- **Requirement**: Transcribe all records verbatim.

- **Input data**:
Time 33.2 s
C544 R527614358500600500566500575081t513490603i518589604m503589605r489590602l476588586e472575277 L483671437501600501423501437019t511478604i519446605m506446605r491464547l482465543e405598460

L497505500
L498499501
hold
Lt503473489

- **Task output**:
Time 33.2 s
C544 R527614358500600500566500575081t513490603i518589604m503589605r489590602l476588586e472575277 L483671437501600501423501437019t511478604i519446605m506446605r491464547l482465543e405598460

L497505500
L498499501
hold
Lt503473489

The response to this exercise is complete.